방울토마토(Lycopersicon esculentum Mill.) 생산단계에서 Fluopicolide 및 Metrafenone의 잔류허용기준 설정
허경진 ( Kyung Jin Hur ),우민지 ( Min Ji Woo ),김지윤 ( Ji Yoon Kim ),( Manoharan Saravanan ),권찬혁 ( Chan Hyeok Kwon ),손영욱 ( Yong Wook Son ),허장현 ( Jang Hyun Hur ) 한국환경농학회 2015 한국환경농학회지 Vol.34 No.4
BACKGROUND: The present investigation was aimed to predict the pre-harvest residue limits (PHRLs) of the fluopicolide and metrafenone on cherry tomato and to estimate their half-life and characteristics of the residues.METHODS AND RESULTS: Pesticides were treated once on cherry tomato in field 1 and 2 under the standard application rate. The samples were collected 7 times at the end of 0(2 hours after pesticides spaying), 1, 2, 3, 5, 7 and 10 days before harvest.

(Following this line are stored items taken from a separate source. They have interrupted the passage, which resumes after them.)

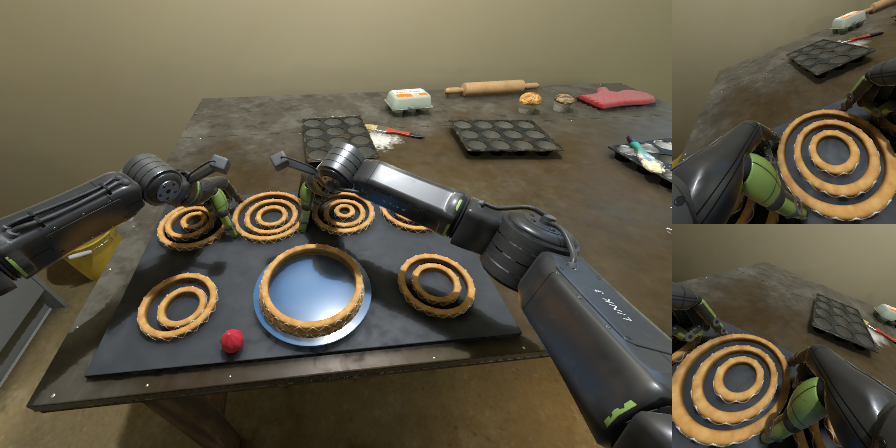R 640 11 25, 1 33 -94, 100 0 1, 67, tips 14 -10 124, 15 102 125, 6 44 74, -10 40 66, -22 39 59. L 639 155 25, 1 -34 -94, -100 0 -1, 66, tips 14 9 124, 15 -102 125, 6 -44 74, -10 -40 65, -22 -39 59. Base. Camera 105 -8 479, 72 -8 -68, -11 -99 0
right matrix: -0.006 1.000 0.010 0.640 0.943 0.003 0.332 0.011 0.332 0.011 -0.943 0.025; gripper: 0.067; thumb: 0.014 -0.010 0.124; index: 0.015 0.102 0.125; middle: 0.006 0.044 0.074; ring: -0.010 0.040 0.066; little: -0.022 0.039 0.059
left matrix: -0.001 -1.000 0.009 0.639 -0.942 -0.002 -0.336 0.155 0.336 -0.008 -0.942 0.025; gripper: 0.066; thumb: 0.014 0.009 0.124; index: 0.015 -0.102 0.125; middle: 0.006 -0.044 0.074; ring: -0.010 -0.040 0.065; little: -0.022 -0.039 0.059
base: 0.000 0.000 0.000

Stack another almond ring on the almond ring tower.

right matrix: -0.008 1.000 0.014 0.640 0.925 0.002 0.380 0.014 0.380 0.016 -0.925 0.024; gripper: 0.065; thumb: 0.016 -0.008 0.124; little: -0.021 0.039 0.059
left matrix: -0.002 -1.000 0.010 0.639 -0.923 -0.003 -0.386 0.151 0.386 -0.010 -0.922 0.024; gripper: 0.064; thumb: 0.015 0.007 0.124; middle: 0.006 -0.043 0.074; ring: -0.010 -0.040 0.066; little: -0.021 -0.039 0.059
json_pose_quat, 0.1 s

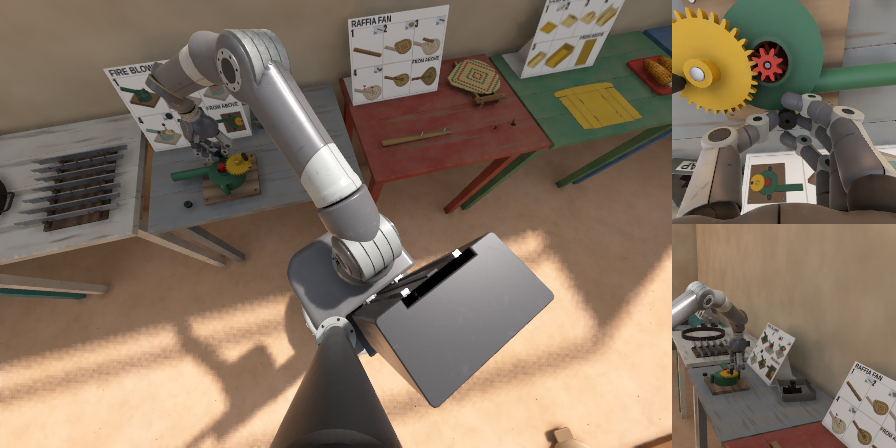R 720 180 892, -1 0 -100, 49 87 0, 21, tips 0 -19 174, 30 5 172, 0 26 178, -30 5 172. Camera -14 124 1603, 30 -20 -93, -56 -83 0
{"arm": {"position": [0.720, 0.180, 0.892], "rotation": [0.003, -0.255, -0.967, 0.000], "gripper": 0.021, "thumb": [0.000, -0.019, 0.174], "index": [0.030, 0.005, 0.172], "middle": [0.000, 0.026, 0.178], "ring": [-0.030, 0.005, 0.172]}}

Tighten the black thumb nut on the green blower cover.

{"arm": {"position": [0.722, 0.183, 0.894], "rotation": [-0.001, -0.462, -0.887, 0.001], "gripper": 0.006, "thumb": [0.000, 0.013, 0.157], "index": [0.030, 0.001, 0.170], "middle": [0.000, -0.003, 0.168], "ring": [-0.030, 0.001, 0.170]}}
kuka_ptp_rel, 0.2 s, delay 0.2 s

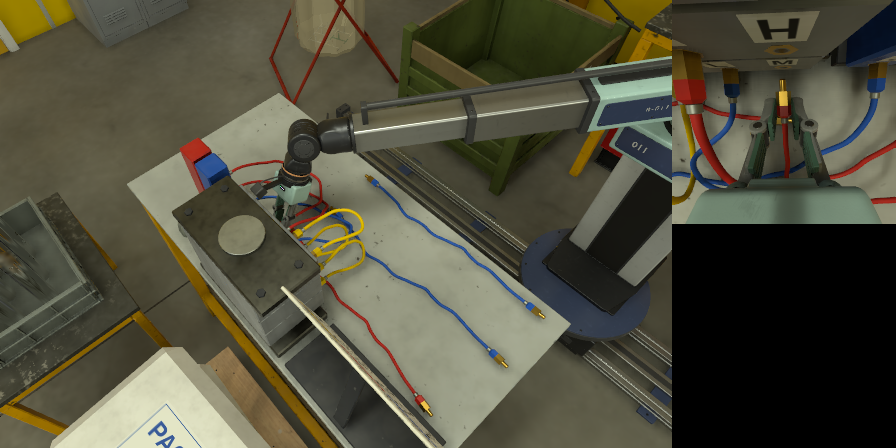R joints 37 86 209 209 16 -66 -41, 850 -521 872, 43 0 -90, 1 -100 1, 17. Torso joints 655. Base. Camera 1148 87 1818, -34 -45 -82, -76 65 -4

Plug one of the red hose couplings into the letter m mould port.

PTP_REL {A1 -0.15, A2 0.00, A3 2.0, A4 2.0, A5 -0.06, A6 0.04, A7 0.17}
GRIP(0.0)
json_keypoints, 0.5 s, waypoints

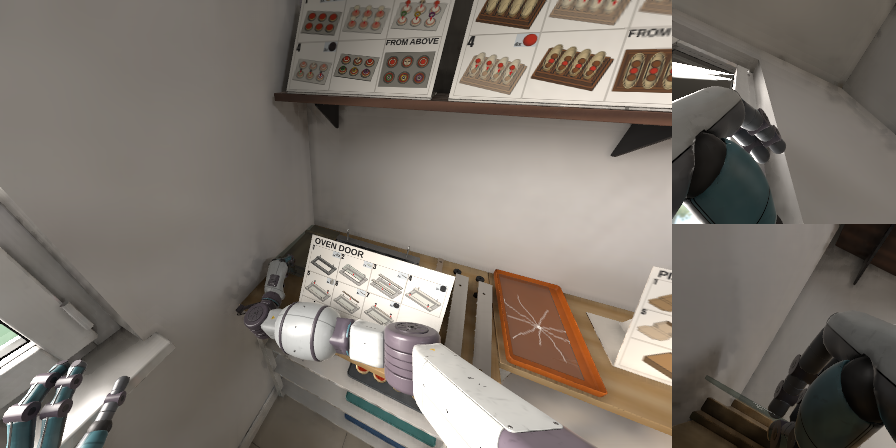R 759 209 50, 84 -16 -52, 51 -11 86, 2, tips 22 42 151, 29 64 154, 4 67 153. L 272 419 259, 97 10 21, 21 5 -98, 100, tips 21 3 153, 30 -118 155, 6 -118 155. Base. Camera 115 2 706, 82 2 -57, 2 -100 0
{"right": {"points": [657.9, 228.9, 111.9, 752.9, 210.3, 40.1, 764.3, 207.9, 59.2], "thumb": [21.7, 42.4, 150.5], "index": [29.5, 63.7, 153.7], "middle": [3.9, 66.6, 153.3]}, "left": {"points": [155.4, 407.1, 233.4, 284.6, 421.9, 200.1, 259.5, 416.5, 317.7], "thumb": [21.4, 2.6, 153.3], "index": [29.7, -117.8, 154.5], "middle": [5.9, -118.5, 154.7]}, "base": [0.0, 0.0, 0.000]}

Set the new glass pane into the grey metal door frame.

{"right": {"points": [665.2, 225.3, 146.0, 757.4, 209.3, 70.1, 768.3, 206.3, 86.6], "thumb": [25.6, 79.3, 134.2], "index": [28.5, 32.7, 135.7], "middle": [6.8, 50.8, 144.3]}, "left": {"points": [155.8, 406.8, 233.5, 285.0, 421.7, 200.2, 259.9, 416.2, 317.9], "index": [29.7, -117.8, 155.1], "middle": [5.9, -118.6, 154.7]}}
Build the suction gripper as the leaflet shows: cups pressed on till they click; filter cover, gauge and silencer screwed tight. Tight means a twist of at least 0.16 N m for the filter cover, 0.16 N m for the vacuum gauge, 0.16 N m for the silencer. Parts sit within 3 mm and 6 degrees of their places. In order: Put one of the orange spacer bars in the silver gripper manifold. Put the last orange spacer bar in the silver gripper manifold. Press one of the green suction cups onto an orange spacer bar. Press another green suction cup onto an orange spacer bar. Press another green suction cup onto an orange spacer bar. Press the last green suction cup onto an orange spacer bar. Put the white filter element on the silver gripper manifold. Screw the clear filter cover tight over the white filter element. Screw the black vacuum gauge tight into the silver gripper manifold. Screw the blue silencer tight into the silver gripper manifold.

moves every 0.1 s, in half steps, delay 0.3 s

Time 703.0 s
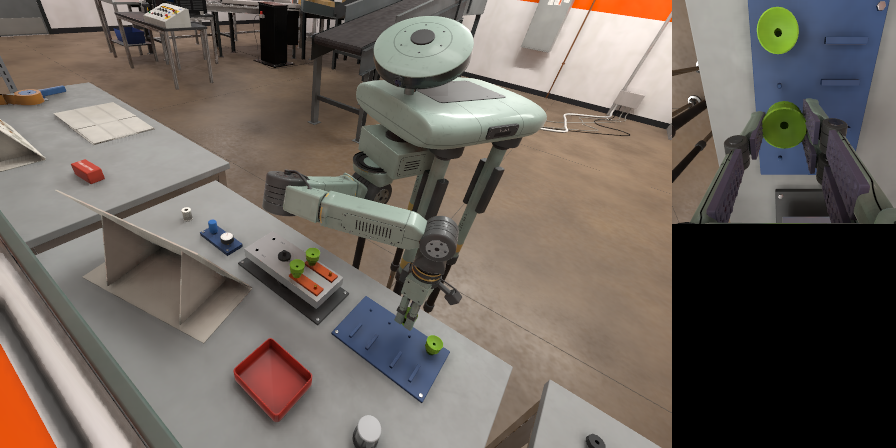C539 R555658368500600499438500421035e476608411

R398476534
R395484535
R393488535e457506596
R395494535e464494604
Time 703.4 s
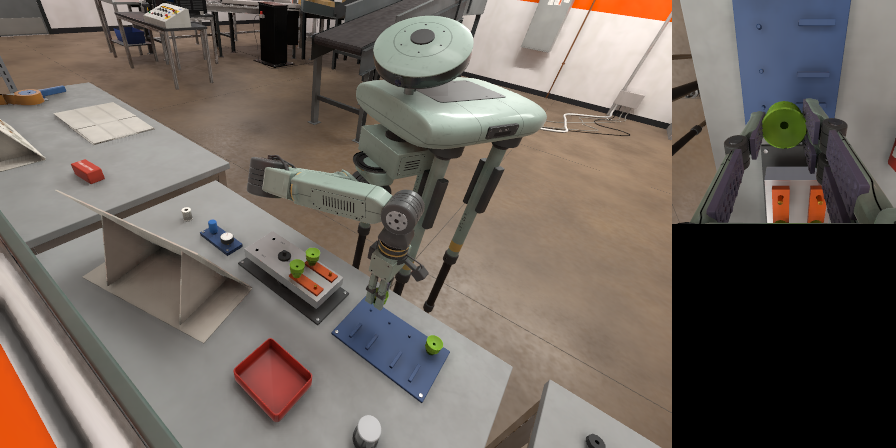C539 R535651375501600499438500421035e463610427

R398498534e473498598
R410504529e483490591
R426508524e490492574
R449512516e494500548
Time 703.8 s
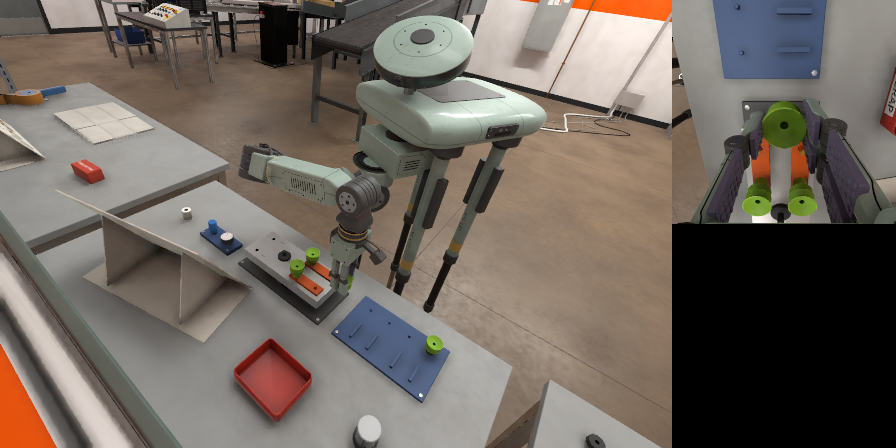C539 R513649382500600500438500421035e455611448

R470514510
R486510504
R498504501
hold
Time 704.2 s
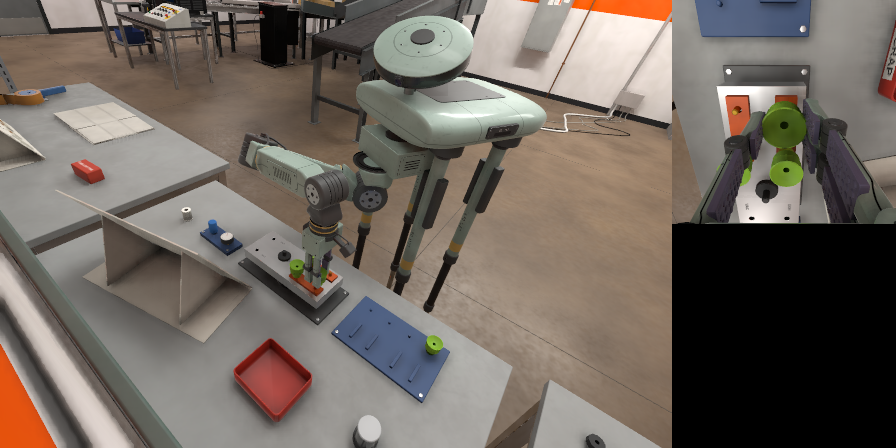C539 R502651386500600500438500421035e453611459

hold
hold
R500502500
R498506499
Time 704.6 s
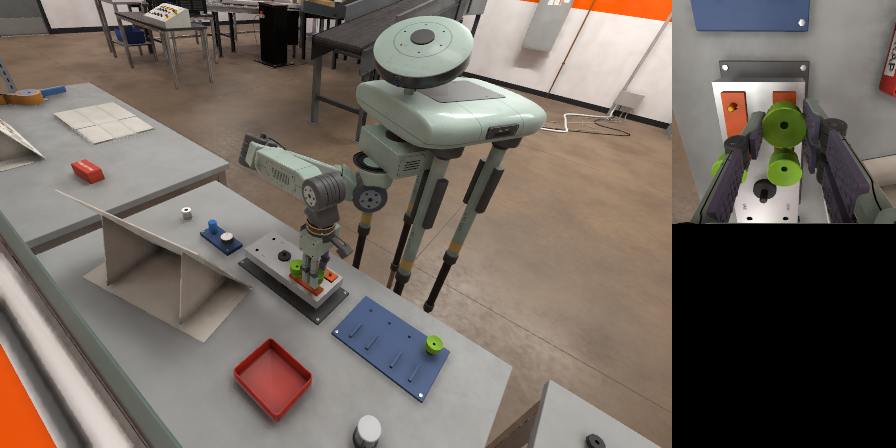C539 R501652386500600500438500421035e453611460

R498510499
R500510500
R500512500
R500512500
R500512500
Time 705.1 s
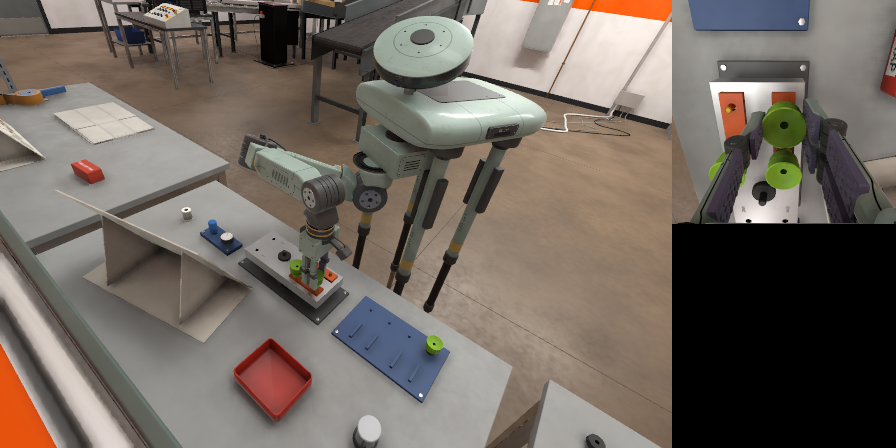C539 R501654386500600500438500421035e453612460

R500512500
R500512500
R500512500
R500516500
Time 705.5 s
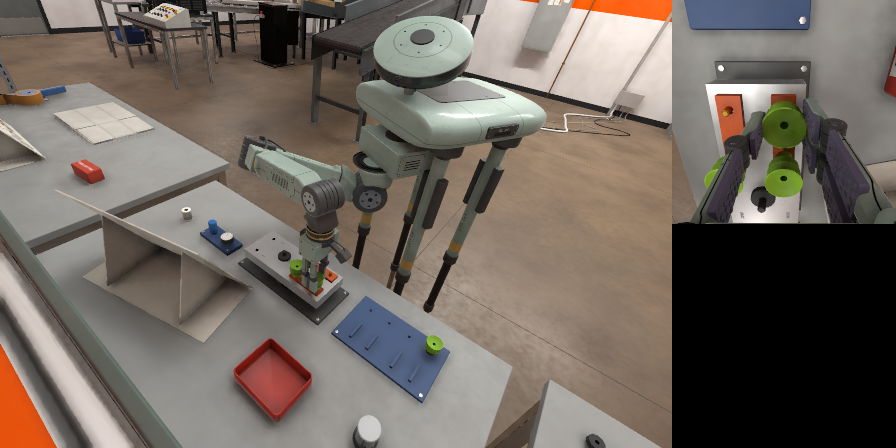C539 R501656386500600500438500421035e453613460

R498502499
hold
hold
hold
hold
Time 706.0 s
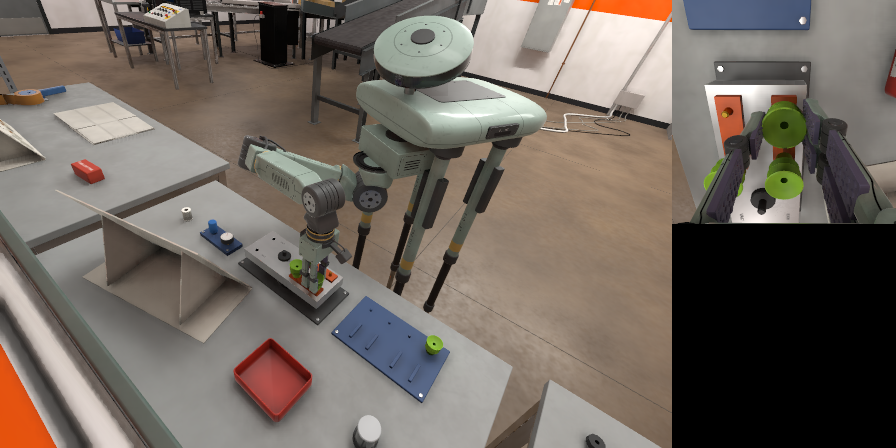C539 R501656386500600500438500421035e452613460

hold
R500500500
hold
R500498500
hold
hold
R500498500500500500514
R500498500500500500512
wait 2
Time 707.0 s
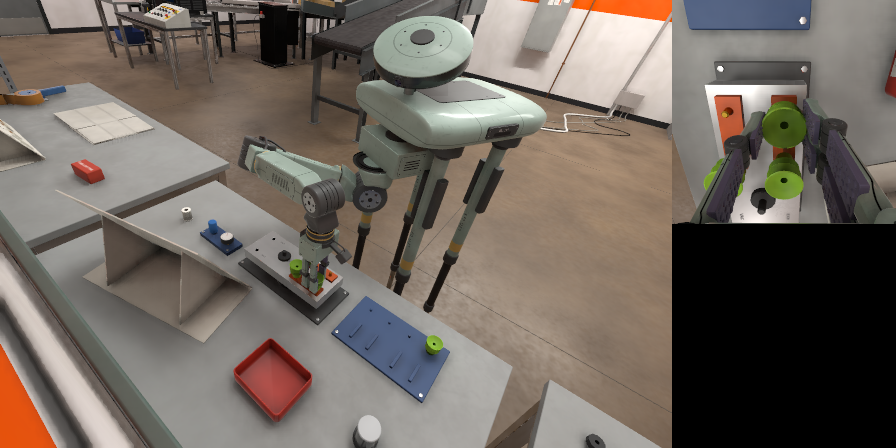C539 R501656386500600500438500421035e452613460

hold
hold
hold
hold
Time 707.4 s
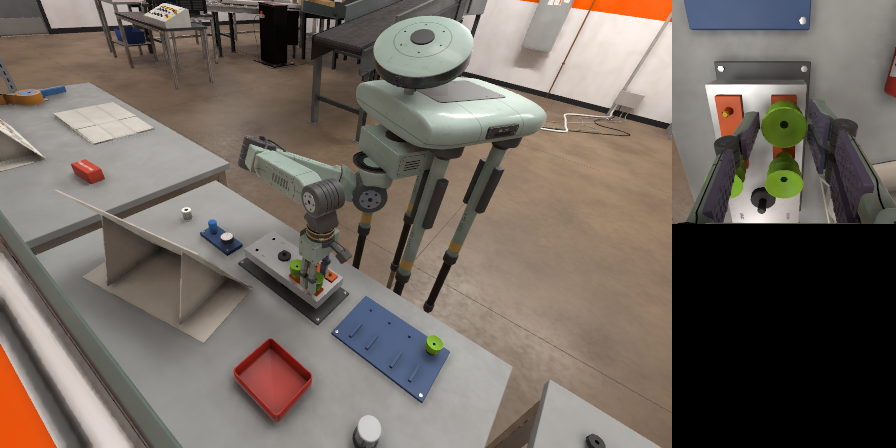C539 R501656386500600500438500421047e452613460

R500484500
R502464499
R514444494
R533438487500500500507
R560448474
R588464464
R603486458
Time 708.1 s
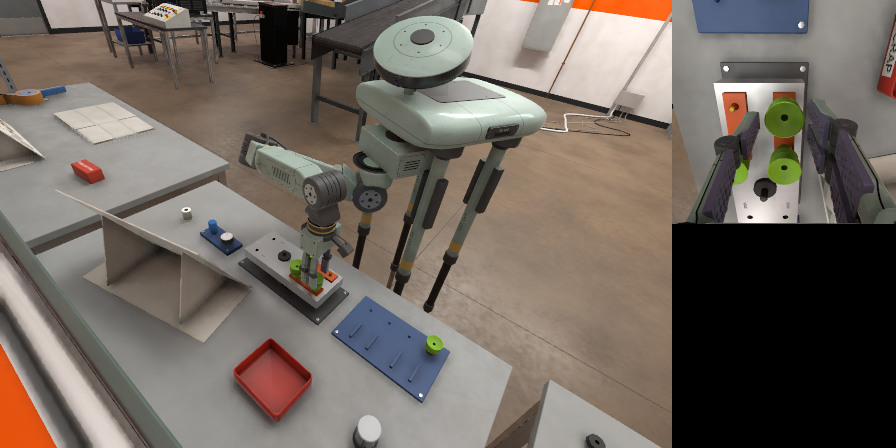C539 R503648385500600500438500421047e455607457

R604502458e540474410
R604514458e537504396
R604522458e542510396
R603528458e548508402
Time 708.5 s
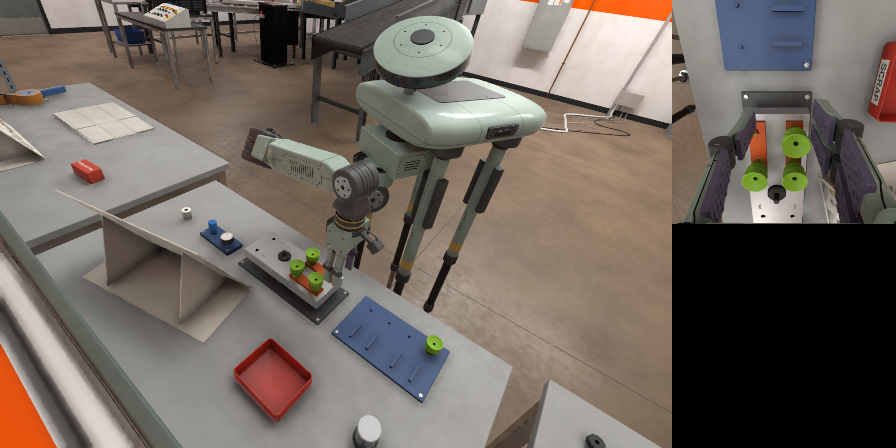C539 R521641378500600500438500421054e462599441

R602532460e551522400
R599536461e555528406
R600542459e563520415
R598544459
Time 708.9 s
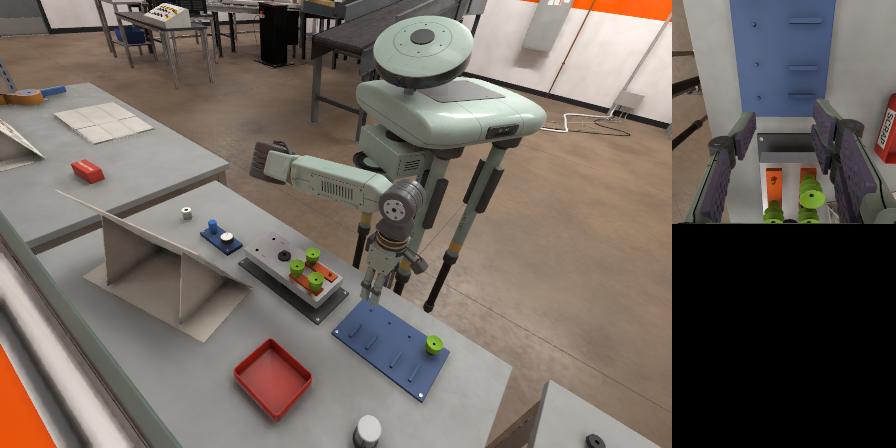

Residues of fluopicolide and metrafenone were analyzed by the LC-MS/MS. In this study, the method limit of quantification (MLOQ) for both fluopicolide and metrafenone in cherry tomato was found to be 0.005 mg kg-1. Their recovery levels were 92.7∼94.8% and 82.6∼88.0%, shown with coefficient of variation of less than 10%. Half-life of fluopicolide and metrafenone in field 1 and 2 were found to be 15.0 days and 12.8 days, 18.9 days and 21.5 days, respectively.CONCLUSION: Based on the results, this study shows the level of PHRL on cherry tomato is 0.27 mg/kg for fluopicolide and 2.29 mg/kg for metrafenone at 10 days before harvesting. The present study indicates the residues of both pesticides on cherry tomato will be below maximum residue limit (MRL) at harvest.